Николь шагнула в темноту и закрыла за собой люк на щеколду. Под ложечкой засосало от страха. Липкими от пота руками девочка зажгла фонарь. Прыгающий огонек осветил ступени, но до дна свет не доставал — там было темно и тихо, как в гробнице. Николь затаила дыхание. Ксавье ни разу в жизни ее не подвел. Однажды она застряла на яблоне, когда хотела доказать, что залезет выше любого мальчишки, и он помогал ей слезть. Еще был случай с крестьянином, на чьей телеге она без спросу каталась вокруг сада, и потом ей пришлось несколько часов прятаться от праведного гнева хозяина. Ксавье тогда вернулся, как обещал, и сказал ей, что опасность миновала.

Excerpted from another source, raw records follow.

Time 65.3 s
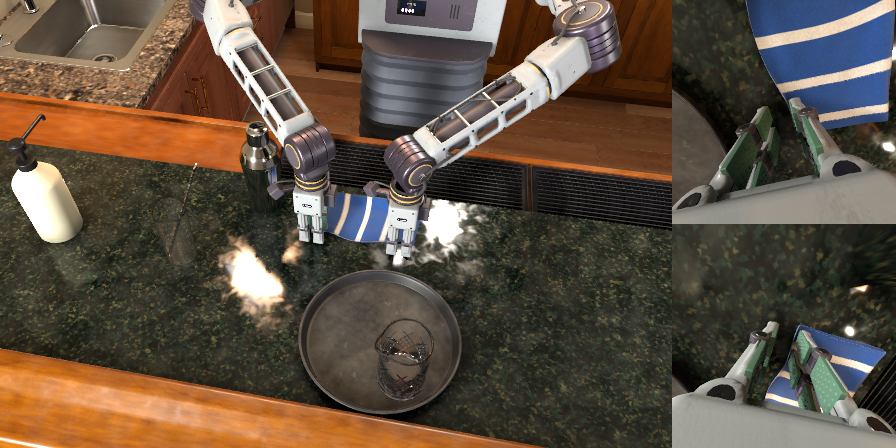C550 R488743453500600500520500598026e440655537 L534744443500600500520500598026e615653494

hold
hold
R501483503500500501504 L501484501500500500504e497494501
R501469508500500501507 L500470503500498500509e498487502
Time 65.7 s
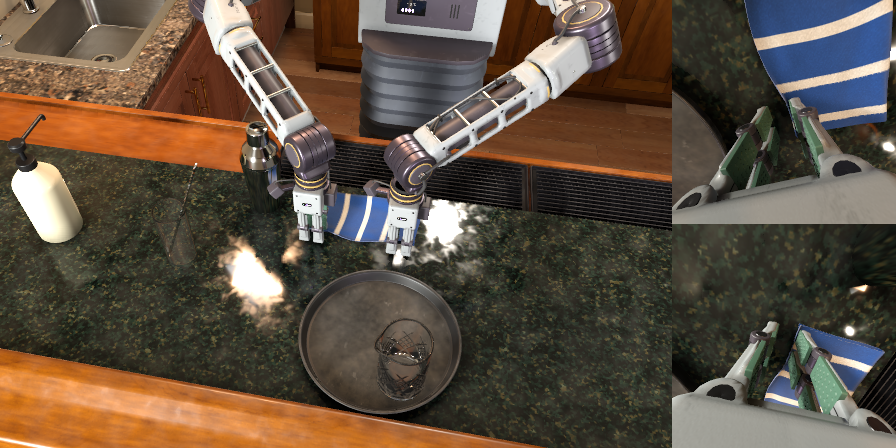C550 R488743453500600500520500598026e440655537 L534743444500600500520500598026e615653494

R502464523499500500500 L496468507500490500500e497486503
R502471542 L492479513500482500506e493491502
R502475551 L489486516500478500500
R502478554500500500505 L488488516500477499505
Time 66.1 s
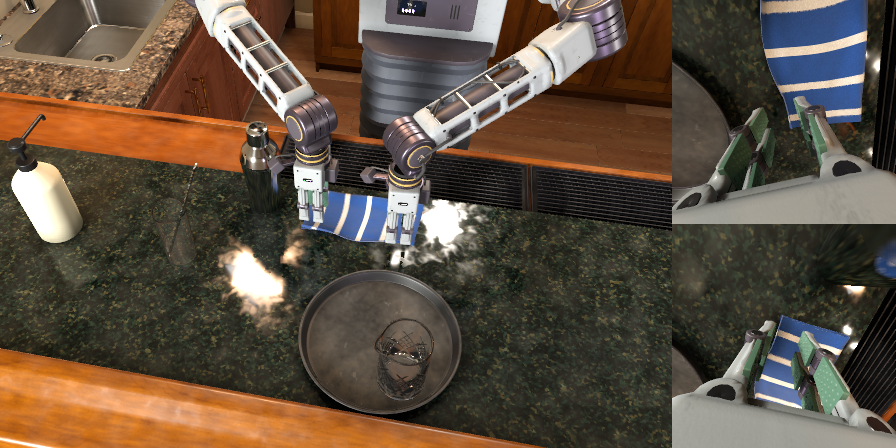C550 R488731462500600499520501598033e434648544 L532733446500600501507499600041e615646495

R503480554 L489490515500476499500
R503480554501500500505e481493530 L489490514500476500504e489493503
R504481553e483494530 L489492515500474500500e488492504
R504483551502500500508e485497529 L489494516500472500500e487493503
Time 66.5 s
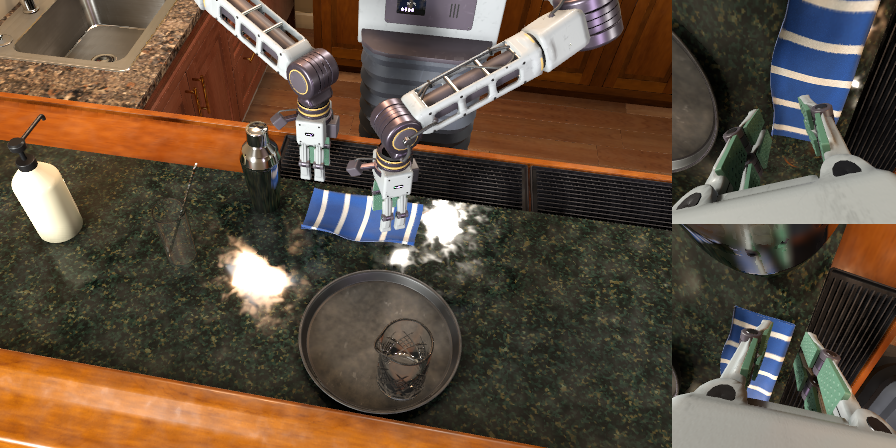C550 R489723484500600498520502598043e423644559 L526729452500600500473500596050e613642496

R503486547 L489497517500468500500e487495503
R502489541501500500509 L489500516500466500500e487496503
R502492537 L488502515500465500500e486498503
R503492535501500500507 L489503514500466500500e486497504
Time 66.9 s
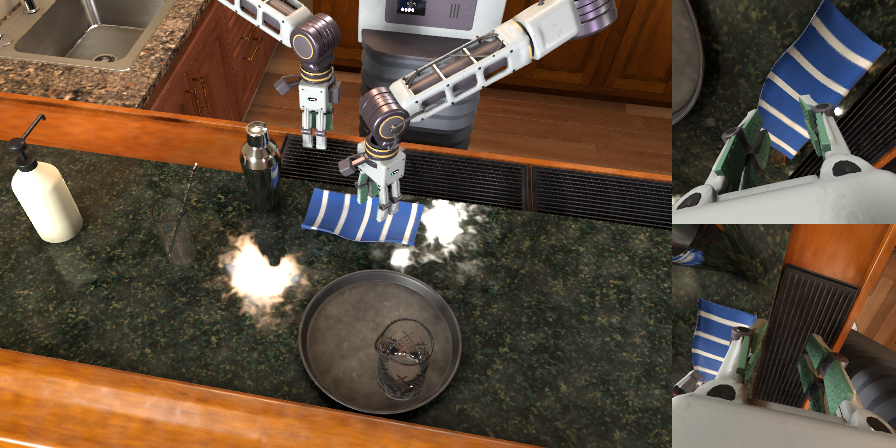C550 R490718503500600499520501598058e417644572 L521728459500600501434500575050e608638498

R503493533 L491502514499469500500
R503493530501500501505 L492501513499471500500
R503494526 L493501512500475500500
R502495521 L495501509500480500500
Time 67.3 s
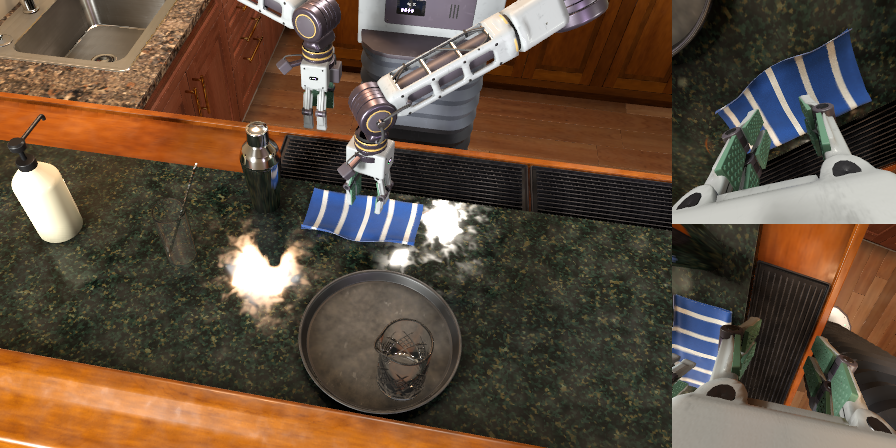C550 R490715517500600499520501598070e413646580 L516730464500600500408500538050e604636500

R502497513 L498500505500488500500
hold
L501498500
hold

Николь подняла повыше фонарь и спустилась по каменным ступеням. Внизу начинался длинный коридор. Девочка остановилась, прислушалась, не идет ли кто-нибудь. Нет, ничьих шагов не слышно, глухая тишина. Она вышла к другому коридору, снова повернула, углубляясь в лабиринт и с каждым поворотом успокаиваясь. В погребе оказалось на удивление тепло и стены выбелены мелом. Девочка их потрогала — теплые, как губка. Вдоль стен висели лампы, и Николь, оторвав лоскут платья, скрутила фитиль и зажгла две из них.

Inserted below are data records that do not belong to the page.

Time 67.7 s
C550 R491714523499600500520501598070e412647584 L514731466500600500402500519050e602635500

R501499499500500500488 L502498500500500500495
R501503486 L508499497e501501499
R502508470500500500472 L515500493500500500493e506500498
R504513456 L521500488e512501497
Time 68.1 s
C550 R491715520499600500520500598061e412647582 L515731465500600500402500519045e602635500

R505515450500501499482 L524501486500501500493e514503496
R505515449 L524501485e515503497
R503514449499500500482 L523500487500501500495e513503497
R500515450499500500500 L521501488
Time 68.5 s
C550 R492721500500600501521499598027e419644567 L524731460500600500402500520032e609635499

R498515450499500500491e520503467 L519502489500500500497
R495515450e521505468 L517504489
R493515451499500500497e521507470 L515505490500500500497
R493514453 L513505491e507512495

Оказывается, она попала в винный погреб. Здесь было красиво: на полках вдоль стен — бесконечные ряды бутылок, прямые проходы, высокие сводчатые потолки. Свет проникал через отдушины на самом верху, и бутылки поблескивали, зеленые, как река Ведь. После ужаса улиц тут все напоминало пещеру фей — тишина, спокойствие, порядок, алхимия.

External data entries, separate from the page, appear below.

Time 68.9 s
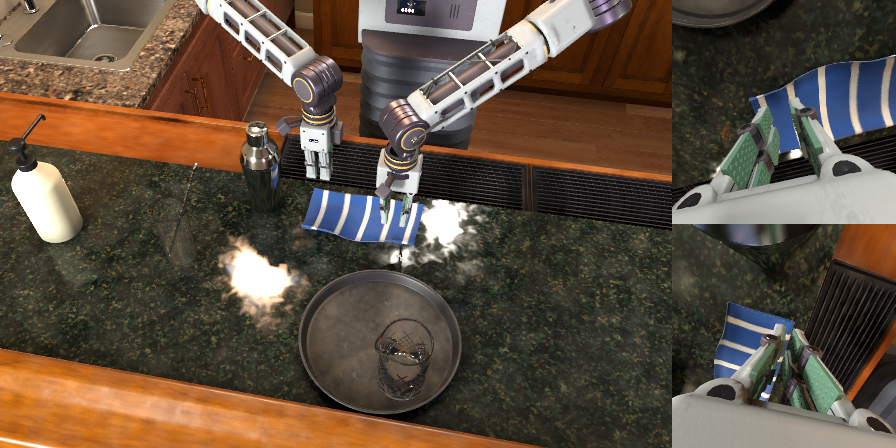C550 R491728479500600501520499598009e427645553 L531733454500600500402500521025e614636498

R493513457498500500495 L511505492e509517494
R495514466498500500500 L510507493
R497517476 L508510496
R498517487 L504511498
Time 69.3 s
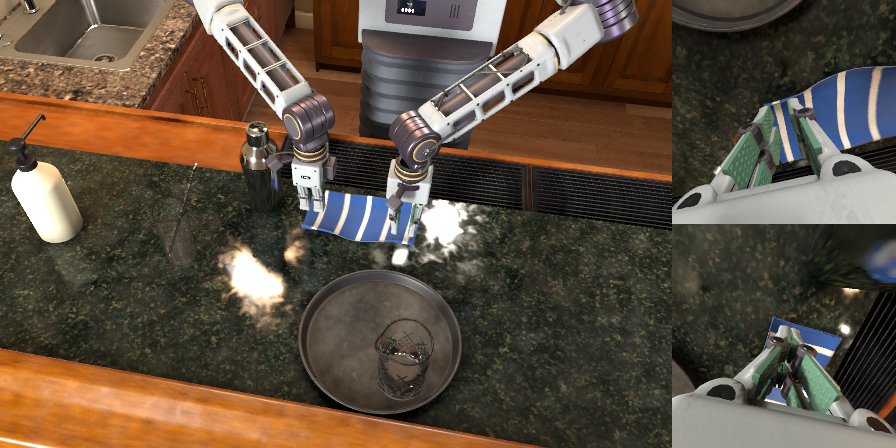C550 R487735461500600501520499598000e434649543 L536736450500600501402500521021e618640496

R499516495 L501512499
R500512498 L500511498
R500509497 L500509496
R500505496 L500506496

Николь села на ближайшую бочку и закрыла глаза, вдруг почувствовав, как сильно устала. Нахлынули воспоминания о том ужасе и несправедливости, которым она стала свидетелем. Даниэль погиб, его пристрелили как собаку. Сейчас девочка всей душой была на стороне работников на площади, разделяла их ярость, горе, отчаяние. Плюнув себе на ладонь — как делал Ксавье, скрепляя спор, — она во имя Даниэля прямо на месте заключила с собой договор. Она тоже будет работать, добьется для себя богатства и власти и использует их на дело добра, на свою собственную революцию.
Глава вторая
АЛАЯ ГРОЗДЬ
Восемь лет спустя, сентябрь 1797 года
По республиканскому календарю: фрюктидор, год V
Все переменилось — и все осталось как прежде. Европа охвачена войной, ходят разговоры о блестящем молодом генерале по имени Наполеон Бонапарт, победоносно ведущем свои батальоны по Италии. В мирном реймсском захолустье трудно представить себе опустошительное войско, и Николь воспринимала эти разговоры как что-то очень далекое — только мсье Моэт хвастался, как он с великим генералом в школе вместе учился, да в пекарне живо и горячо обсуждали новости. Граф д’Этож, застреливший Даниэля на глазах у жены, тоже расстался с жизнью — на гильотине. (При этой мысли Николь перекрестилась.) Прав был Ксавье, описывая зловещее изобретение. Как же много погибло людей, как много перевернулось в мире вверх дном с того дня, семь лет назад, когда началась революция и Николь скрывалась в погребах.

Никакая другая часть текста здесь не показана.